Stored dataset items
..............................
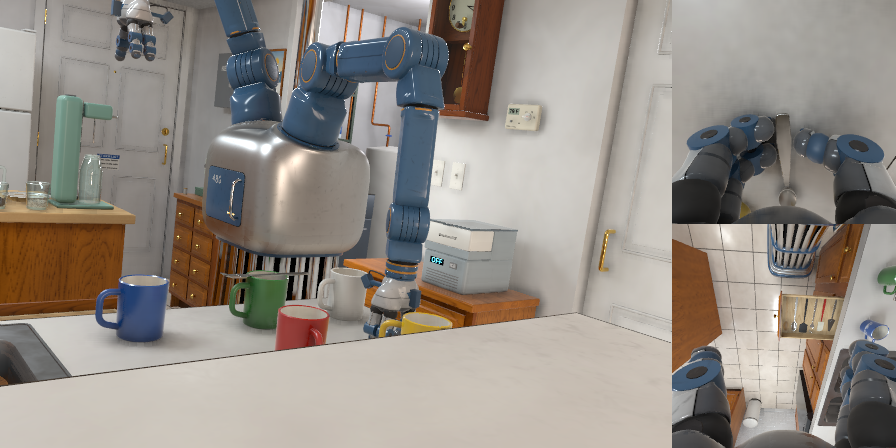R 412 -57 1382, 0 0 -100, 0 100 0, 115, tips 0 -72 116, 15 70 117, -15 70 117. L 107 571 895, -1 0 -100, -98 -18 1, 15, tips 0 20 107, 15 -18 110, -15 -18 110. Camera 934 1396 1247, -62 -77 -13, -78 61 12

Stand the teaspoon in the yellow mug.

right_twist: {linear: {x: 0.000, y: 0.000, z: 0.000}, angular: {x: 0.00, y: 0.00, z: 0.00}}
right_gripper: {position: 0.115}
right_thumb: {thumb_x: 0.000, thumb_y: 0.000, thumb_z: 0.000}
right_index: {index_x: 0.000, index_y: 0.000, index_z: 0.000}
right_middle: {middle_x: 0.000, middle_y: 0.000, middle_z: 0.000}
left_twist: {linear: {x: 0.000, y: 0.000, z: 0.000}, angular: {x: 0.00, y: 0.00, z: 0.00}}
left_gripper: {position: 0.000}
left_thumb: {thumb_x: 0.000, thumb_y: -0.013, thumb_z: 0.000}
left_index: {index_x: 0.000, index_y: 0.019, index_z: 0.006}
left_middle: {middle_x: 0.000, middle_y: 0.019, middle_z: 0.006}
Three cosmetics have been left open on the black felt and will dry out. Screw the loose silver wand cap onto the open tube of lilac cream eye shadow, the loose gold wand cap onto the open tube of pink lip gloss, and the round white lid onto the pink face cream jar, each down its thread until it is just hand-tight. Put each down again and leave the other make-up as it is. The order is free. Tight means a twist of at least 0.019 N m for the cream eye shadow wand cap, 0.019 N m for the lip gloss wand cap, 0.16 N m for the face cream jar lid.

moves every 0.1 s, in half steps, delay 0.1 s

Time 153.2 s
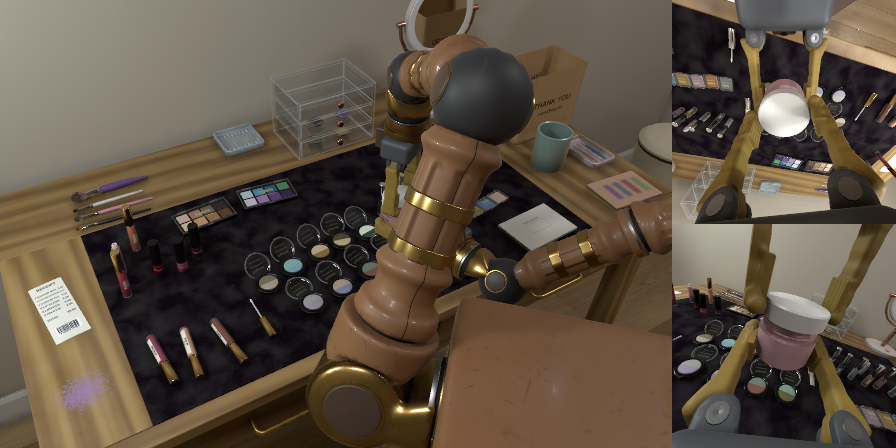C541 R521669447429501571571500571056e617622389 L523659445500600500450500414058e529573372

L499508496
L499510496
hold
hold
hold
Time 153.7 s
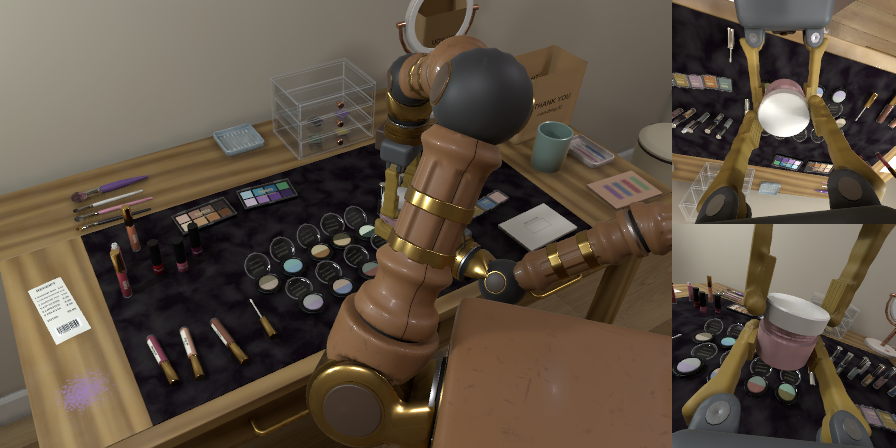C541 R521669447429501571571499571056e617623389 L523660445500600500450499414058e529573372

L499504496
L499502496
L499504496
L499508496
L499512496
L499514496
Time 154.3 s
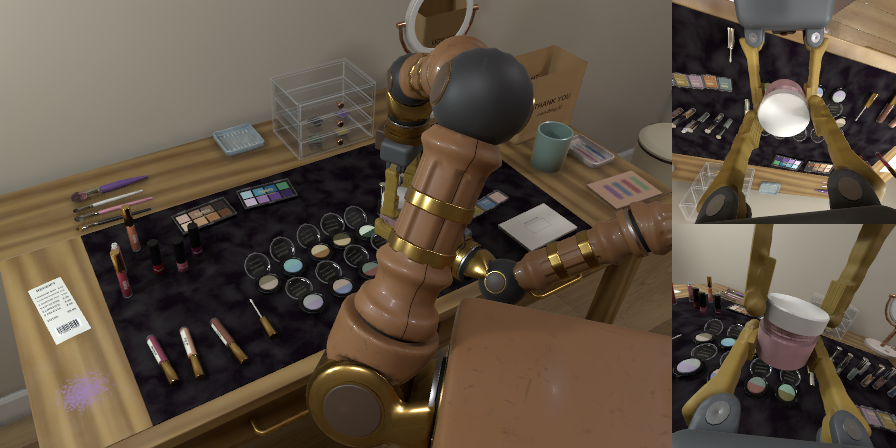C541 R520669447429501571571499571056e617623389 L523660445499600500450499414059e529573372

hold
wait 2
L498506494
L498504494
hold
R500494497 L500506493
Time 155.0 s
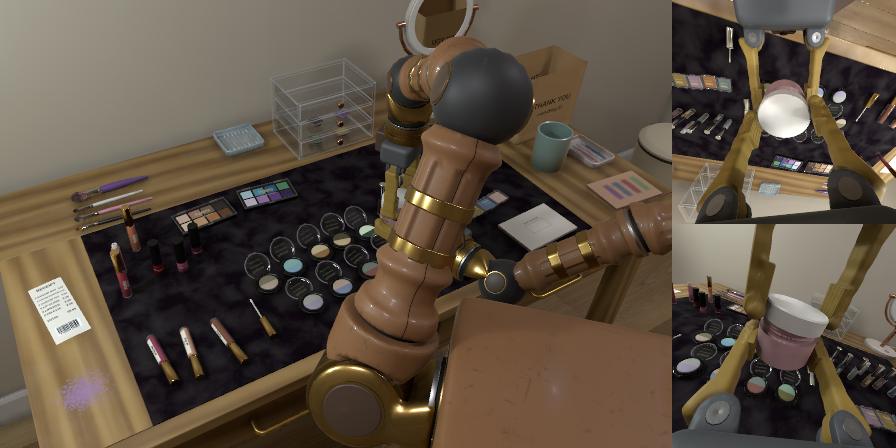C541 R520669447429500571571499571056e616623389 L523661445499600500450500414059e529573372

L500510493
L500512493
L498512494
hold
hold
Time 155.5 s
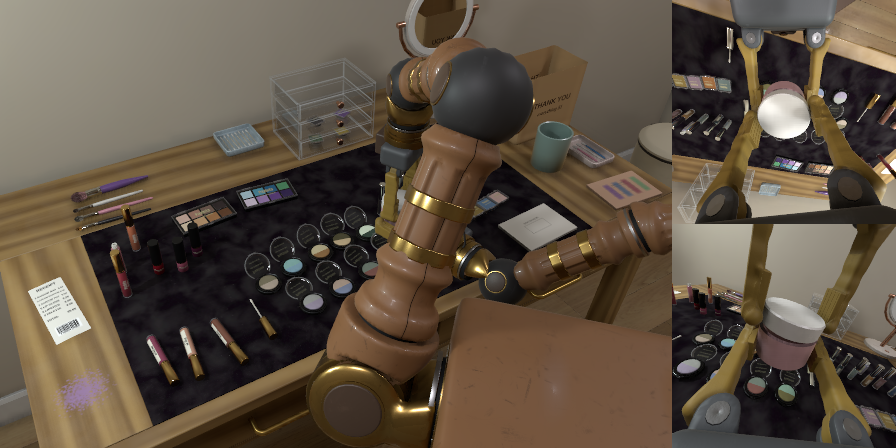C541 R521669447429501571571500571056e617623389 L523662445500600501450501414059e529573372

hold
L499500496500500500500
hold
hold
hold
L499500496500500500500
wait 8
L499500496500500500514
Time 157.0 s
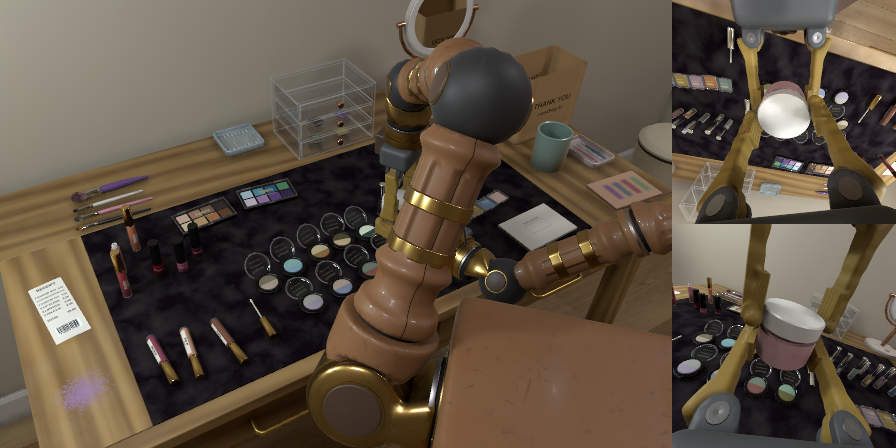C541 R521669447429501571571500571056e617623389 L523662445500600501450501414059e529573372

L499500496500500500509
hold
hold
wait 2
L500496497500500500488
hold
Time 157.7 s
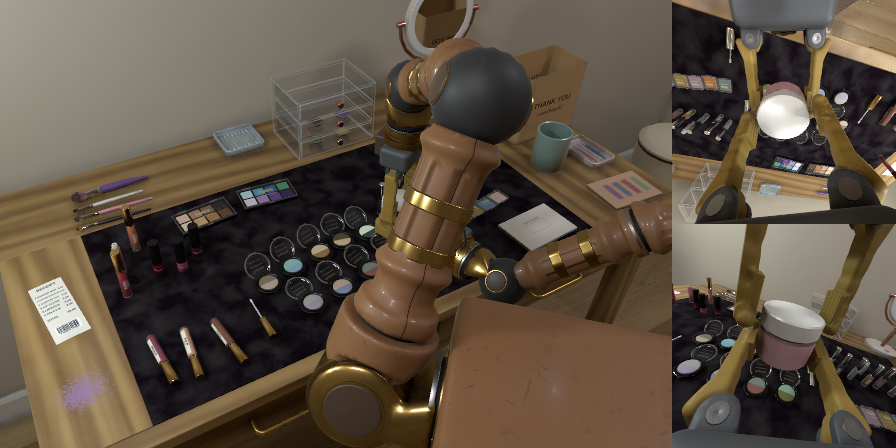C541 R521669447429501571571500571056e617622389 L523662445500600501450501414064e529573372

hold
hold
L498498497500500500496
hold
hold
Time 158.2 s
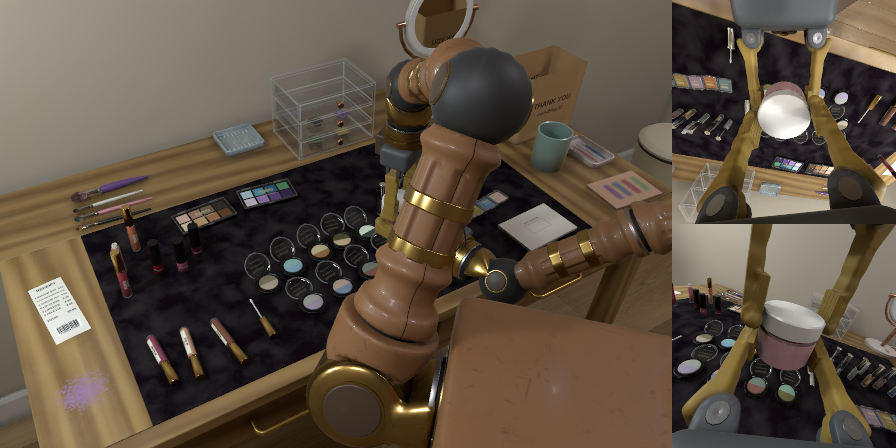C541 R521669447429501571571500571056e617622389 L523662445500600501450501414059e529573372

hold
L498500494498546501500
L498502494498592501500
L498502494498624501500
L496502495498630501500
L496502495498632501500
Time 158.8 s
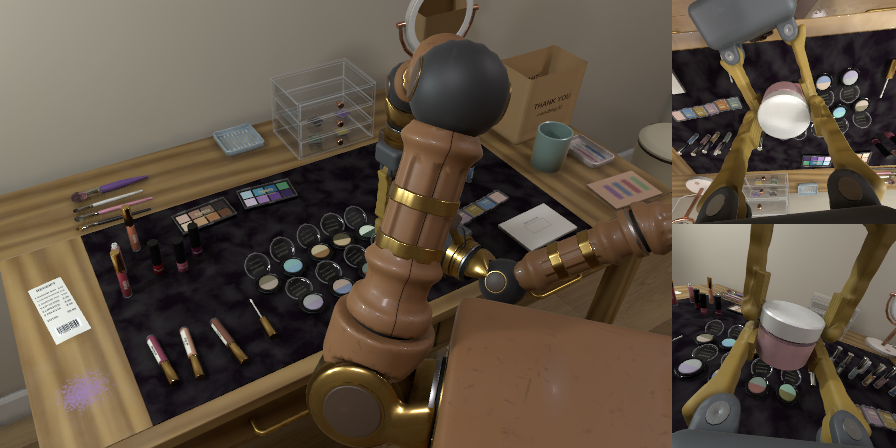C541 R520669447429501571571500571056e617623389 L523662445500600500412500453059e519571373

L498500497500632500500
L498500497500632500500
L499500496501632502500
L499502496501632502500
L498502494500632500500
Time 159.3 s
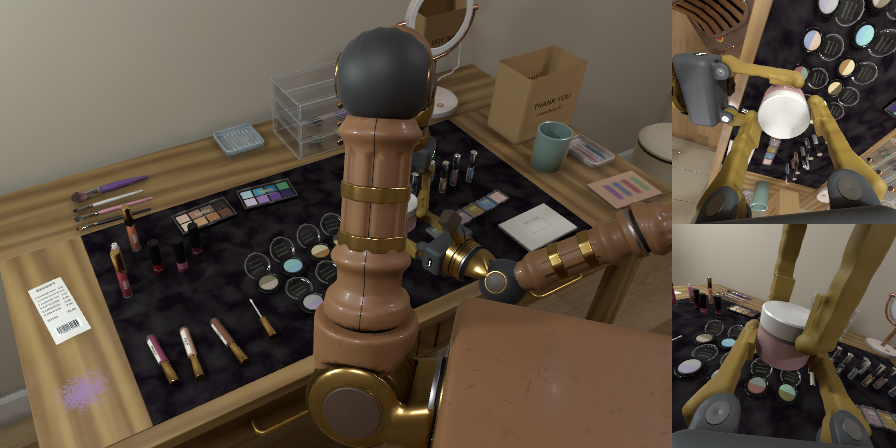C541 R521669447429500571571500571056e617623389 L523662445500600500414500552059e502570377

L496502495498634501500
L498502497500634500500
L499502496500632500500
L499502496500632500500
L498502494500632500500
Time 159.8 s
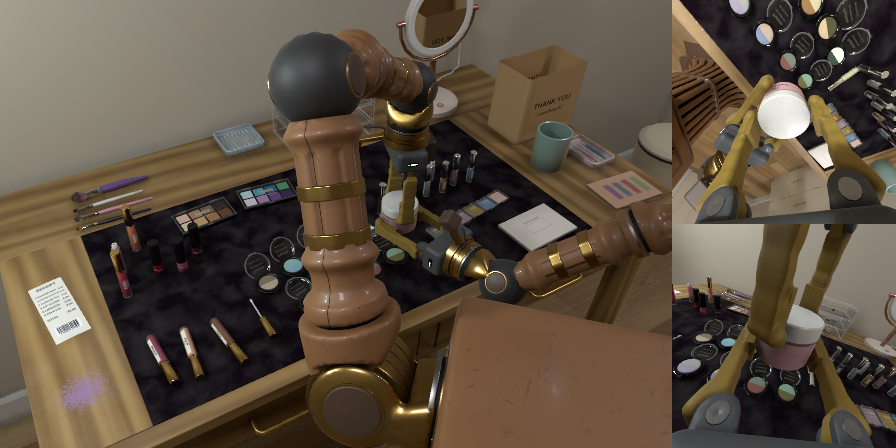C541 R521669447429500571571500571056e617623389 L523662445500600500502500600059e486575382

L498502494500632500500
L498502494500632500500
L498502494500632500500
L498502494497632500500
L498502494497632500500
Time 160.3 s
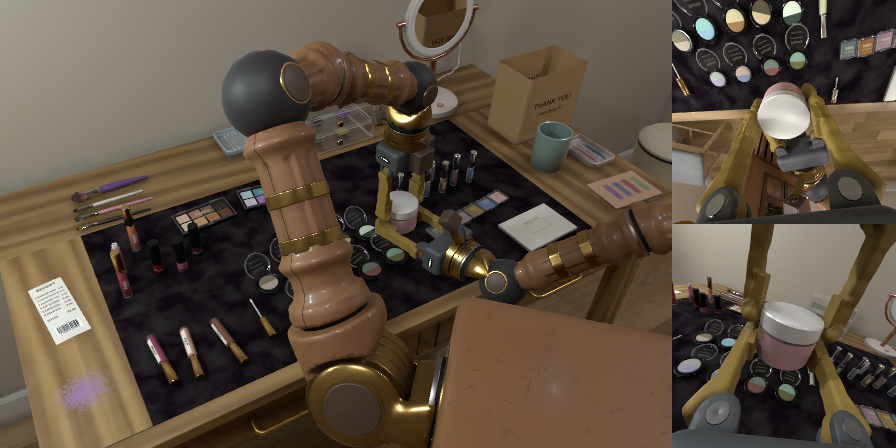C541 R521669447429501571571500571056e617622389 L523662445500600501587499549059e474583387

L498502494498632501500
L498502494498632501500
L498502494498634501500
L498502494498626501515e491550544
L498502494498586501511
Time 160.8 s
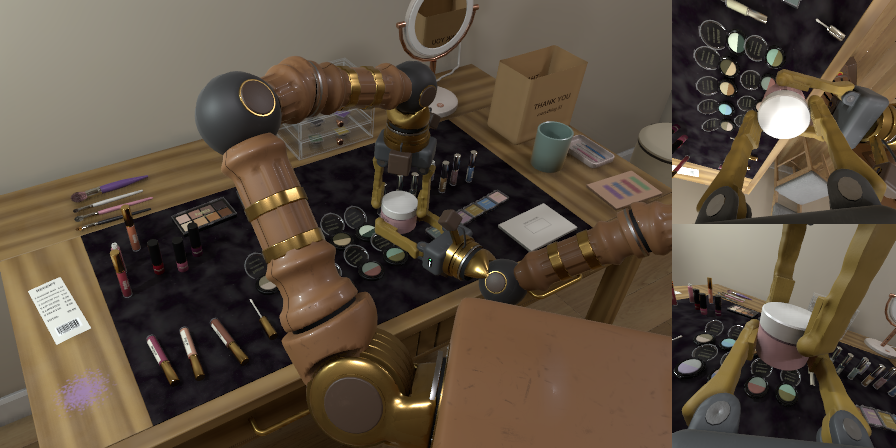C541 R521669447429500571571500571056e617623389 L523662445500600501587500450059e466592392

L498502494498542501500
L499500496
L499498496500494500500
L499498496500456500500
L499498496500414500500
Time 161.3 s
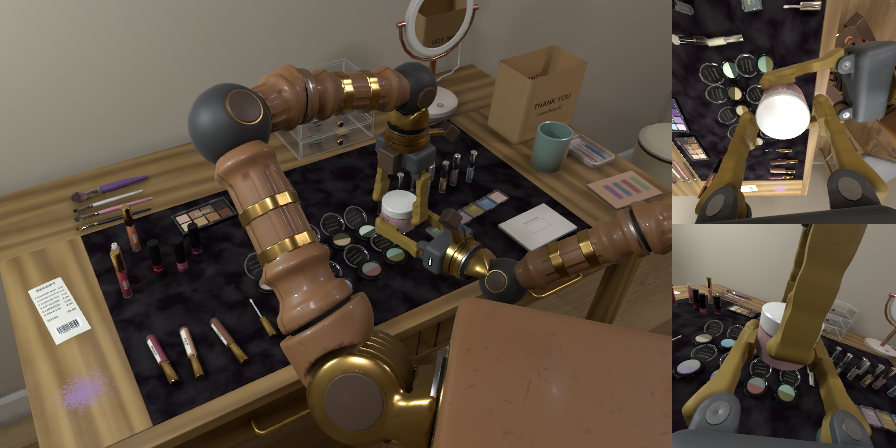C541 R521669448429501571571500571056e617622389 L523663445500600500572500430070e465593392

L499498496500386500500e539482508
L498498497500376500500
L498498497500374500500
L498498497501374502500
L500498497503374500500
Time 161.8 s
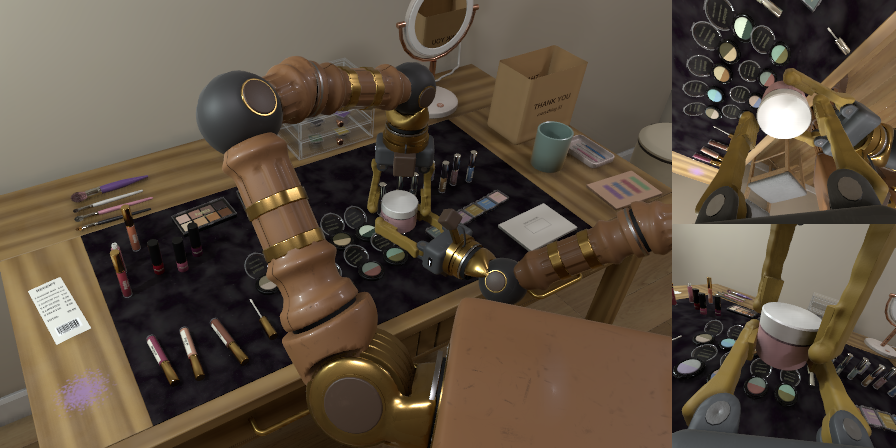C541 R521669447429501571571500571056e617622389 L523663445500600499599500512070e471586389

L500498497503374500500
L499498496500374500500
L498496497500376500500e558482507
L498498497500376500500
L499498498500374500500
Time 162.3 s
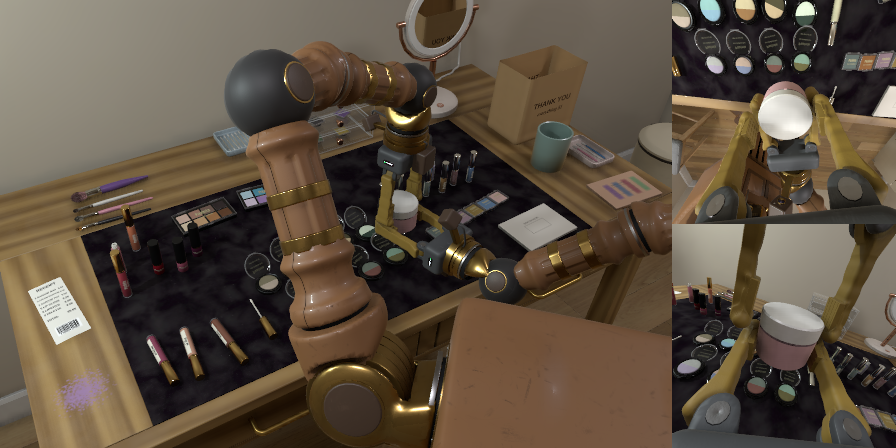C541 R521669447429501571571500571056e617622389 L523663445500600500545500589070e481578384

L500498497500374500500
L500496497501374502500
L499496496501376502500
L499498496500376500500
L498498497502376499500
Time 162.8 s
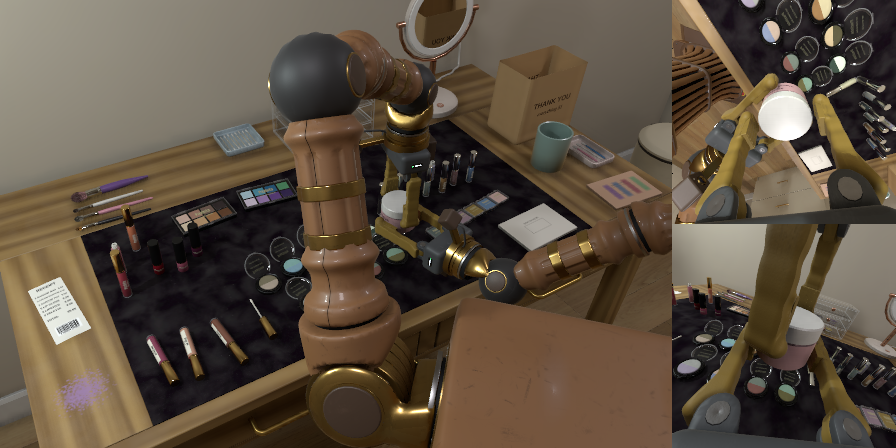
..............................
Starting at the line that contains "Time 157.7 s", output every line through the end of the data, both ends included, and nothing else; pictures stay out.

Time 157.7 s
C541 R521669447429501571571500571056e617622389 L523662445500600501450501414064e529573372

hold
hold
L498498497500500500496
hold
hold
Time 158.2 s
C541 R521669447429501571571500571056e617622389 L523662445500600501450501414059e529573372

hold
L498500494498546501500
L498502494498592501500
L498502494498624501500
L496502495498630501500
L496502495498632501500
Time 158.8 s
C541 R520669447429501571571500571056e617623389 L523662445500600500412500453059e519571373

L498500497500632500500
L498500497500632500500
L499500496501632502500
L499502496501632502500
L498502494500632500500
Time 159.3 s
C541 R521669447429500571571500571056e617623389 L523662445500600500414500552059e502570377

L496502495498634501500
L498502497500634500500
L499502496500632500500
L499502496500632500500
L498502494500632500500
Time 159.8 s
C541 R521669447429500571571500571056e617623389 L523662445500600500502500600059e486575382

L498502494500632500500
L498502494500632500500
L498502494500632500500
L498502494497632500500
L498502494497632500500
Time 160.3 s
C541 R521669447429501571571500571056e617622389 L523662445500600501587499549059e474583387

L498502494498632501500
L498502494498632501500
L498502494498634501500
L498502494498626501515e491550544
L498502494498586501511
Time 160.8 s
C541 R521669447429500571571500571056e617623389 L523662445500600501587500450059e466592392

L498502494498542501500
L499500496
L499498496500494500500
L499498496500456500500
L499498496500414500500
Time 161.3 s
C541 R521669448429501571571500571056e617622389 L523663445500600500572500430070e465593392

L499498496500386500500e539482508
L498498497500376500500
L498498497500374500500
L498498497501374502500
L500498497503374500500
Time 161.8 s
C541 R521669447429501571571500571056e617622389 L523663445500600499599500512070e471586389

L500498497503374500500
L499498496500374500500
L498496497500376500500e558482507
L498498497500376500500
L499498498500374500500
Time 162.3 s
C541 R521669447429501571571500571056e617622389 L523663445500600500545500589070e481578384

L500498497500374500500
L500496497501374502500
L499496496501376502500
L499498496500376500500
L498498497502376499500
Time 162.8 s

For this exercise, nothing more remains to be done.